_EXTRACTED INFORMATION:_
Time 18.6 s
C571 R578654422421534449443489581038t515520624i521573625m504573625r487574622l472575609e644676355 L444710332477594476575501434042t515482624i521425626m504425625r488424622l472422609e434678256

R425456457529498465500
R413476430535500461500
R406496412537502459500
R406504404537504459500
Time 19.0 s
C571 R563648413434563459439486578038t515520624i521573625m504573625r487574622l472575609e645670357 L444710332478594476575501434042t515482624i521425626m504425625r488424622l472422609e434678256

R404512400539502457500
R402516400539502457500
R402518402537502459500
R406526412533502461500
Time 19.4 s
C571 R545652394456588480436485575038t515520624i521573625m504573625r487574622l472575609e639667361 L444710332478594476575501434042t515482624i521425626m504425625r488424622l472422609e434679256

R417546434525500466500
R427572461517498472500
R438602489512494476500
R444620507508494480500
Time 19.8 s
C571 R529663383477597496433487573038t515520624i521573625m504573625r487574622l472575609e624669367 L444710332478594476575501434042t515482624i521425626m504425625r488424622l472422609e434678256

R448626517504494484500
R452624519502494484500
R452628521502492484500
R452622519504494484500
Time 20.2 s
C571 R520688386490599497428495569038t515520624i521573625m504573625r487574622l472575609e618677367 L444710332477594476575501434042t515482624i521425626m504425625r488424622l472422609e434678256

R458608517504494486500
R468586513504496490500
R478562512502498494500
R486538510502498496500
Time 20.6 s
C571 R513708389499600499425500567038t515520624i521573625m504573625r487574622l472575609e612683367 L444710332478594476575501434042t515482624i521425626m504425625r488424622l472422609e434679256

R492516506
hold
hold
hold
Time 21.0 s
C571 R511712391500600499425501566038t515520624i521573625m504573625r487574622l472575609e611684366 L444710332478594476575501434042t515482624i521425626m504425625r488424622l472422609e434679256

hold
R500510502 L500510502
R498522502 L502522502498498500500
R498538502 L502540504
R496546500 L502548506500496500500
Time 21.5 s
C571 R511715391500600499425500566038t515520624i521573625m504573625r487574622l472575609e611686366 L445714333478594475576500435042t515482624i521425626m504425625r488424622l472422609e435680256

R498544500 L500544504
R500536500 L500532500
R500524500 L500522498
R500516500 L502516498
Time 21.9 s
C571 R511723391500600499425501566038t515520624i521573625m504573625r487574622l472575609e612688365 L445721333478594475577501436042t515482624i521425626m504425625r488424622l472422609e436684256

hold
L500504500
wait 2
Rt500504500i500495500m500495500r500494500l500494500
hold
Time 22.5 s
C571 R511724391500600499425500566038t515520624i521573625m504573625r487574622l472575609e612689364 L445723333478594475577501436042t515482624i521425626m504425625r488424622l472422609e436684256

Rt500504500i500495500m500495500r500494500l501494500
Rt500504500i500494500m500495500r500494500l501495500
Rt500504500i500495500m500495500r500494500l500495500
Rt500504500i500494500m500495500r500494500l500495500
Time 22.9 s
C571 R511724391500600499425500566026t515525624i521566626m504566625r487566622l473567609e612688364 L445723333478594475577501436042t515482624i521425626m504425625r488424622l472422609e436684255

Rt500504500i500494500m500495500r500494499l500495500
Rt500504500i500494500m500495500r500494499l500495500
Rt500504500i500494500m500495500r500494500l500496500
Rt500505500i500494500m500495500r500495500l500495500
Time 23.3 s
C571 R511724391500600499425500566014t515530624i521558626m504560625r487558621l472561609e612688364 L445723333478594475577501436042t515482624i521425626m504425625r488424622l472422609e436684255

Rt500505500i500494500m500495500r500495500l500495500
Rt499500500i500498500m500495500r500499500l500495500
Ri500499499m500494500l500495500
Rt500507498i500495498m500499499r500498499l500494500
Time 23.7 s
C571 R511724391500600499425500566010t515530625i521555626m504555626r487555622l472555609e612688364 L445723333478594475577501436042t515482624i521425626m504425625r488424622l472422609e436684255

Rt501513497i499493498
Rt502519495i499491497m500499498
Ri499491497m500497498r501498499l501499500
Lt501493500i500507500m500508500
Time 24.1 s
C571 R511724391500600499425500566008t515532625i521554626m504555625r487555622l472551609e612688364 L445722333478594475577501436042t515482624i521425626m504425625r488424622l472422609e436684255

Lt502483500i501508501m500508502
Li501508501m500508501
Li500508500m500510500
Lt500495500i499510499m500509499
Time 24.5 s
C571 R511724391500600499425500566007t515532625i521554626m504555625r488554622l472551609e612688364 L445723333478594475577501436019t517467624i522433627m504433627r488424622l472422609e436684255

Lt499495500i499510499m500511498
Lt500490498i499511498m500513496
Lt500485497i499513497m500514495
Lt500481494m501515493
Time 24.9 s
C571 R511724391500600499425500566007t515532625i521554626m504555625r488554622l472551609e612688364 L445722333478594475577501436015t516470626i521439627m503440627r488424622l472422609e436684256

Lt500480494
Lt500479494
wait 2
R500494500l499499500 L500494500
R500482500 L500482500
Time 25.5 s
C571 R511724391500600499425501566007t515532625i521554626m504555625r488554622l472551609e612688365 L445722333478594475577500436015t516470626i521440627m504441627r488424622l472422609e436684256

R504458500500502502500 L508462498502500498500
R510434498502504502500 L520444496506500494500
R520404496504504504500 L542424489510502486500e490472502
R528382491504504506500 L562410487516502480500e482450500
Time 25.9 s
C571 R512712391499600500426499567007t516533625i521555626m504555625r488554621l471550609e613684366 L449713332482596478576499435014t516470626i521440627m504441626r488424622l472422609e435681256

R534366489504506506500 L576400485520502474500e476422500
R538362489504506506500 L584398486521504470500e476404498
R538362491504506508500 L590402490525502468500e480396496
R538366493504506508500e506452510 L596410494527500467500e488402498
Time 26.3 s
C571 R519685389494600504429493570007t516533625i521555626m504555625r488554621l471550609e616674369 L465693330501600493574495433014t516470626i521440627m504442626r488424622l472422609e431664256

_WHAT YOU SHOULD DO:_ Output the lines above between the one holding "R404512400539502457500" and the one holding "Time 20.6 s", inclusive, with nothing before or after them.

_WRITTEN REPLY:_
R404512400539502457500
R402516400539502457500
R402518402537502459500
R406526412533502461500
Time 19.4 s
C571 R545652394456588480436485575038t515520624i521573625m504573625r487574622l472575609e639667361 L444710332478594476575501434042t515482624i521425626m504425625r488424622l472422609e434679256

R417546434525500466500
R427572461517498472500
R438602489512494476500
R444620507508494480500
Time 19.8 s
C571 R529663383477597496433487573038t515520624i521573625m504573625r487574622l472575609e624669367 L444710332478594476575501434042t515482624i521425626m504425625r488424622l472422609e434678256

R448626517504494484500
R452624519502494484500
R452628521502492484500
R452622519504494484500
Time 20.2 s
C571 R520688386490599497428495569038t515520624i521573625m504573625r487574622l472575609e618677367 L444710332477594476575501434042t515482624i521425626m504425625r488424622l472422609e434678256

R458608517504494486500
R468586513504496490500
R478562512502498494500
R486538510502498496500
Time 20.6 s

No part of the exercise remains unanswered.